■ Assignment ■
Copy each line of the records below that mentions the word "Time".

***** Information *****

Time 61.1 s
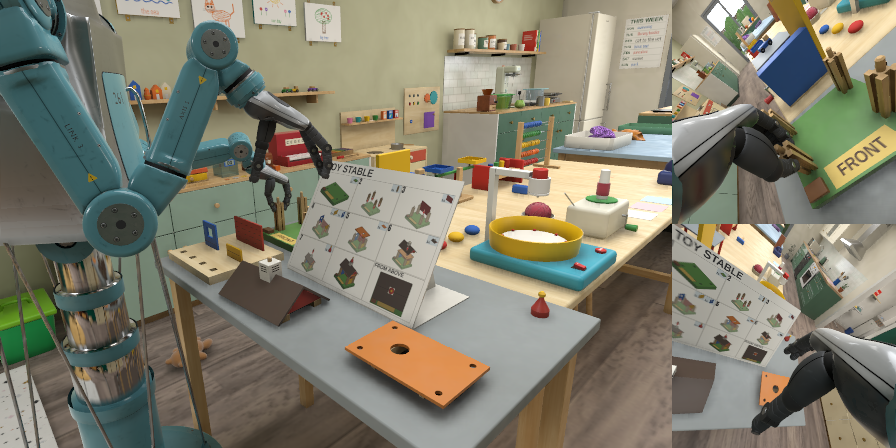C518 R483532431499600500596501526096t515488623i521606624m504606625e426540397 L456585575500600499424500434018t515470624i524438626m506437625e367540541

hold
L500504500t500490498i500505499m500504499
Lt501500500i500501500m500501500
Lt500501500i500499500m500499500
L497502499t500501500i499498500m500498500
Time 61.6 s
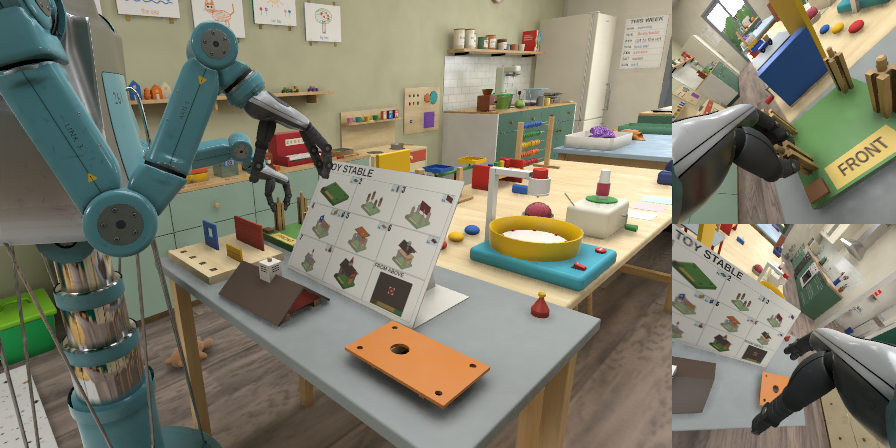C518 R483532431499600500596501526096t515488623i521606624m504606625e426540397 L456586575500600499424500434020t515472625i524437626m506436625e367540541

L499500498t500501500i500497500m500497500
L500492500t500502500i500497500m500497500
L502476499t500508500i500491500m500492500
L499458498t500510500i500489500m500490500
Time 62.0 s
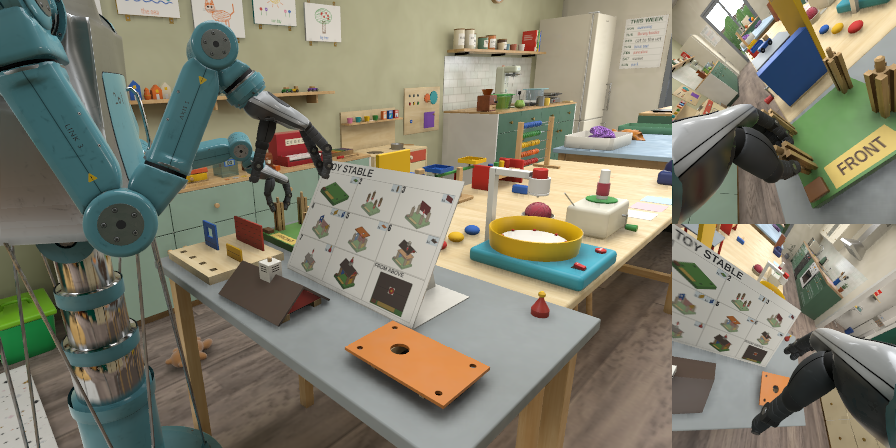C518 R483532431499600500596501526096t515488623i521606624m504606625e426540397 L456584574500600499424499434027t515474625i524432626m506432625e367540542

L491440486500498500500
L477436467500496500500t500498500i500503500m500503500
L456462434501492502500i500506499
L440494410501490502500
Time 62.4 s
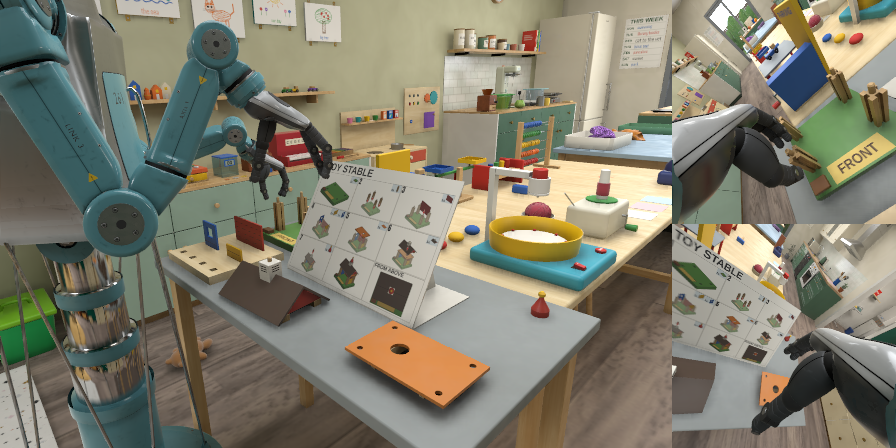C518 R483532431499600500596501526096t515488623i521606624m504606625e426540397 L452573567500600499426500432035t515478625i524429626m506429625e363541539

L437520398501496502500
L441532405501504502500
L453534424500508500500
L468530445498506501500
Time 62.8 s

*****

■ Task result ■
Time 61.1 s
Time 61.6 s
Time 62.0 s
Time 62.4 s
Time 62.8 s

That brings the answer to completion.